NetBSD Problem Report #55506
From kardel@Kardel.name Tue Jul 21 06:25:56 2020
Return-Path: <kardel@Kardel.name>
Received: from mail.netbsd.org (mail.netbsd.org [199.233.217.200])
(using TLSv1.2 with cipher ECDHE-RSA-AES256-GCM-SHA384 (256/256 bits))
(Client CN "mail.NetBSD.org", Issuer "mail.NetBSD.org CA" (not verified))
by mollari.NetBSD.org (Postfix) with ESMTPS id AAA741A9213
for <gnats-bugs@gnats.NetBSD.org>; Tue, 21 Jul 2020 06:25:56 +0000 (UTC)
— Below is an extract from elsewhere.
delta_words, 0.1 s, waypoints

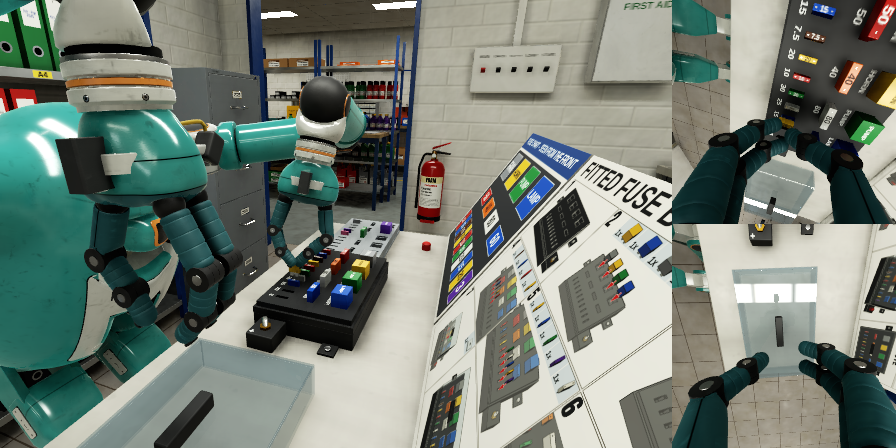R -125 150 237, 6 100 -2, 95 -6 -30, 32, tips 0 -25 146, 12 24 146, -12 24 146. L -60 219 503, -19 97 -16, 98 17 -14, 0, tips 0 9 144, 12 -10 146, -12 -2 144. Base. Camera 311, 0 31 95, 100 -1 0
Message-Id: <20200721062553.224A144B3E@Andromeda.Kardel.name>
Date: Tue, 21 Jul 2020 08:25:53 +0200 (CEST)
From: kardel@netbsd.org
Reply-To: kardel@netbsd.org
To: gnats-bugs@NetBSD.org
Subject: gpioctl/mcp23s17gpio0/spi0 stalls on cv spixfr
X-Send-Pr-Version: 3.95
>Number: 55506
>Category: kern
>Synopsis: gpioctl/mcp23s17gpio0/spi0 stalls on cv spixfr
>Confidential: no
>Severity: serious
>Priority: high
>Responsible: kern-bug-people
>State: closed
>Class: sw-bug
>Submitter-Id: net
>Arrival-Date: Tue Jul 21 06:30:00 +0000 2020
>Closed-Date: Sun Aug 09 19:28:17 +0000 2020
>Last-Modified: Tue Aug 11 19:15:01 +0000 2020
>Originator: Frank Kardel
>Release: NetBSD 9.99.69
>Organization:
>Environment:
System: NetBSD assel 9.99.69 NetBSD 9.99.69 (ASSEL) #1: Mon Jul 20 14:14:32 CEST 2020 kardel@Andromeda:/src/NetBSD/cur/src/obj.evbarm/sys/arch/evbarm/compile/ASSEL evbarm
Architecture: earmv7hf
Machine: evbarm
>Description:
This issue has been observed since NetBSD 8.99.xx
The board is a Raspberry Pi 2 Model B Rev 1.1
A program is polling/setting gpio pins on a piface2 board (mcp23s17) gets stuck
on the cv spixfr after some hours (on 8.99.xx it was after some days).
In parallel to the gpio polling program the munin monitoring system executes
"gpioctl <device> <PIN-name>" commands for all pins every 5 minutes.
These gpioctl programs also get stuck (interruptable) at the gpio layer.
The driver is waiting in spi_wait and it cannot be interrupted or does not
time out. It seems that the state machine in spi.c/bcm2835_spi.c does never
reach the (st->st_flags & SPI_F_DONE) != 0 state spi_wait waits for.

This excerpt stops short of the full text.